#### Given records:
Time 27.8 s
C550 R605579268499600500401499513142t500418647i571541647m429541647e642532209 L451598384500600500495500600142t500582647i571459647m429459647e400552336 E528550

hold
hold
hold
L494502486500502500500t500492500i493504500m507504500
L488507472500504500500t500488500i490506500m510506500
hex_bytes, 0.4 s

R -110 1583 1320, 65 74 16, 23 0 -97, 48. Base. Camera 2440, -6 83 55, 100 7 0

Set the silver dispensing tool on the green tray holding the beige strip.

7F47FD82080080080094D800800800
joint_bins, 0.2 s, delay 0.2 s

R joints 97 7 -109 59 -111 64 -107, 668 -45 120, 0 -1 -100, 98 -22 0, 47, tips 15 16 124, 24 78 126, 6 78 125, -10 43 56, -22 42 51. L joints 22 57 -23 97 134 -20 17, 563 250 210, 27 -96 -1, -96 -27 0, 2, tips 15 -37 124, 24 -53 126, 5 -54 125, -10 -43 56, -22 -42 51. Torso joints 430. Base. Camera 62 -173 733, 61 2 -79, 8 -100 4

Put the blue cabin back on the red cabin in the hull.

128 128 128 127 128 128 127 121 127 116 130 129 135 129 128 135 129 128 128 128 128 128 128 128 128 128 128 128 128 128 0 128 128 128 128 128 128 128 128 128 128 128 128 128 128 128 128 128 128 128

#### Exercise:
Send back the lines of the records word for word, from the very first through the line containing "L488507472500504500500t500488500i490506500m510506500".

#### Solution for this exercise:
Time 27.8 s
C550 R605579268499600500401499513142t500418647i571541647m429541647e642532209 L451598384500600500495500600142t500582647i571459647m429459647e400552336 E528550

hold
hold
hold
L494502486500502500500t500492500i493504500m507504500
L488507472500504500500t500488500i490506500m510506500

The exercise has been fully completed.